Each event is named for founders of each party. Clearly Lincoln was the first Republican president, but it’s harder to claim  that Jefferson was the first Democratic president. His party was called the Democratic-Republican party, but it did not have much in common with the modern Democratic Party, which didn’t really come into being until 1828, when supporters of Andrew Jackson who were enraged over his loss in the 1824 presidential campaign decided to scrap the Democratic-Republican Party and form a new party. It became an increasingly proslavery party during the 1830s and 40s, and was solidly proslavery by 1850.

And that’s the problem with Jefferson-Jackson Day and the J-J dinners held in every state in Spring or Fall: some people (including the NAACP) have begun to question the wisdom of continuing to associate the modern-day Democratic Party with two men who were unapologetic slaveholders, each of whom also did a lot to alienate and destroy American Indian populations. Connecticut, Florida, Iowa and others have already renamed their dinners, and other state Democratic parties are considering it. There has been predictable outrage over this from conservative spokespeople, who see it as political correctness gone wrong, and who urge us to remember that no one is perfect, and that our national history is filled with people who did good things for the nation while holding views that we can no longer accept.
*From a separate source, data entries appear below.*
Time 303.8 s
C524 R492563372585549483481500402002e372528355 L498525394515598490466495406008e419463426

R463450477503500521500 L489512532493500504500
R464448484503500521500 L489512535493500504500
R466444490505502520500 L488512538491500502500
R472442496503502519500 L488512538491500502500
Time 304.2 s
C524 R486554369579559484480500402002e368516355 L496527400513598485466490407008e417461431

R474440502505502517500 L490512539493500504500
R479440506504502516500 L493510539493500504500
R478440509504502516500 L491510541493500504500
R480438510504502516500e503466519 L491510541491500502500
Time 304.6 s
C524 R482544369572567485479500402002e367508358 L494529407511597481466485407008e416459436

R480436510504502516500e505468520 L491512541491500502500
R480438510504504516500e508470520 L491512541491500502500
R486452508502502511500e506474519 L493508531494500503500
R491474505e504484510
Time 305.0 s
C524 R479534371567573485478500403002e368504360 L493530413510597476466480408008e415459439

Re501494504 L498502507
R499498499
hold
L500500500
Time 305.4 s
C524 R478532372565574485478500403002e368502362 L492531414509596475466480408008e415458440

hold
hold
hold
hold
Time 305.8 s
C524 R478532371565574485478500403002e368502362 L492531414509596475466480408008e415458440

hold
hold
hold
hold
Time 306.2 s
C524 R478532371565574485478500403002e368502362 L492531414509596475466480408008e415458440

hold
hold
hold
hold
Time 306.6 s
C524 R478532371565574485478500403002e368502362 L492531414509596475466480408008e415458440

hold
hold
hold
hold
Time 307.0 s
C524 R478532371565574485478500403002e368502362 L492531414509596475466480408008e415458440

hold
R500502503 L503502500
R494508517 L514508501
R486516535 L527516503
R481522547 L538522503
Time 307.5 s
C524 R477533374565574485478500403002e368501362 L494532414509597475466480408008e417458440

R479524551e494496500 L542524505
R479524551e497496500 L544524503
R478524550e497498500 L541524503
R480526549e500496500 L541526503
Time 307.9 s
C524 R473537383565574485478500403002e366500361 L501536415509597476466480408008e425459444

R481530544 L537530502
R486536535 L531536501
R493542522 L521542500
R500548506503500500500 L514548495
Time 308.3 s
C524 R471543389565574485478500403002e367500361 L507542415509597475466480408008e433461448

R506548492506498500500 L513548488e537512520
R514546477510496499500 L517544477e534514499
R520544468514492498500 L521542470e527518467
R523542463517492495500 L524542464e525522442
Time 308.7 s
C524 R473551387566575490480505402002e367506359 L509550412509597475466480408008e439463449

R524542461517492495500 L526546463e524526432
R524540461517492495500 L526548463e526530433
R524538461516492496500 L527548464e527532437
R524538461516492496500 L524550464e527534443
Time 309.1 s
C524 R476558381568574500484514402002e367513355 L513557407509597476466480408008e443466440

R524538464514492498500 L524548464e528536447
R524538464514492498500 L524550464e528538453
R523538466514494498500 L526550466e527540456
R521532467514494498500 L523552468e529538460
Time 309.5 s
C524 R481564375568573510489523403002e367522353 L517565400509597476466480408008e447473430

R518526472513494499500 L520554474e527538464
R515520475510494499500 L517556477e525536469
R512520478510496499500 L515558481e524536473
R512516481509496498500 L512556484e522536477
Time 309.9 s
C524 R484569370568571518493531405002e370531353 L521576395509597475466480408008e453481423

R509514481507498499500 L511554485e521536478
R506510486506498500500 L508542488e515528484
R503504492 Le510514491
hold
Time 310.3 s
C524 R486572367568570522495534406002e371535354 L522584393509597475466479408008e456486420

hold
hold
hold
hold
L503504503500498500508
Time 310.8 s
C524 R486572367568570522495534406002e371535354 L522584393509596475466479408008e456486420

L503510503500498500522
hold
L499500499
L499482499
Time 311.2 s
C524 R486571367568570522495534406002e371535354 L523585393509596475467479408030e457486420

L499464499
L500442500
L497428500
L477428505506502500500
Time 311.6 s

When the “view” you’re holding is proslavery, it’s hard to defend this rationalist point of view. It posits the idea that there was ever a time when people did not know that enslaving human beings was very bad for the enslaved, did not know that it was always done sheerly to make money at any cost, did not understand that it was deliberately designed to destroy the humanity of the enslaved and turn them into animals bred and raised for stock.

There was never a time when slavery was not fully understood as a complete negative. This doesn’t mean there was never a time when people lied to themselves and others by claiming it had its good points, was bad but sadly necessary, was supported by religion, civilization, and tradition, etc. In fact, the present day is one of those times, as slavery is of course still going on unapologetically in many parts of the world and secretly in others.

We think it’s a good idea to rename the Jefferson-Jackson Day and Dinner in every state, and it would be wonderful if each state came up with different people to name them for, people whom we can celebrate without reservation. Each state has them—sometimes people say it’s impossible to find someone from “the past” who was fully honorable, but of course that’s not true. So get busy in your own state and nominate suitable heroes to name the Day and Dinner for!